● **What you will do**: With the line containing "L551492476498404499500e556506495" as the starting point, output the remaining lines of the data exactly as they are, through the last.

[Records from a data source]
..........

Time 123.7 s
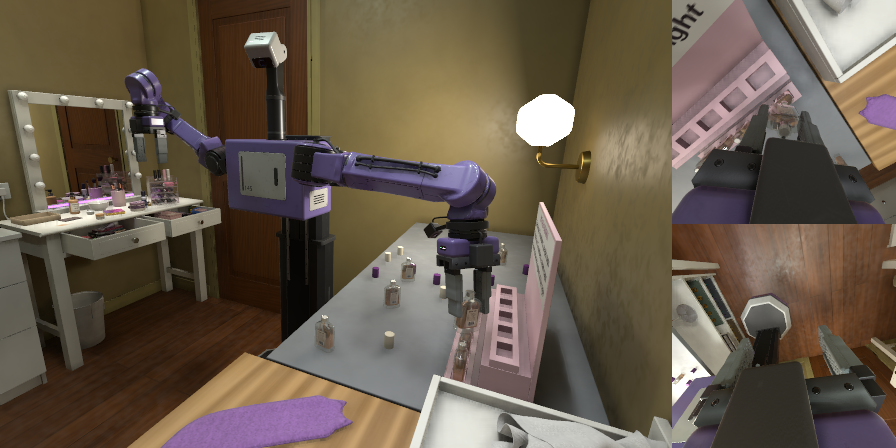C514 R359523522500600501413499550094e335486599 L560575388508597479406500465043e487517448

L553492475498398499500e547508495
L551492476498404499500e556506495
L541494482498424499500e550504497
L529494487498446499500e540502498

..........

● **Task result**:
L551492476498404499500e556506495
L541494482498424499500e550504497
L529494487498446499500e540502498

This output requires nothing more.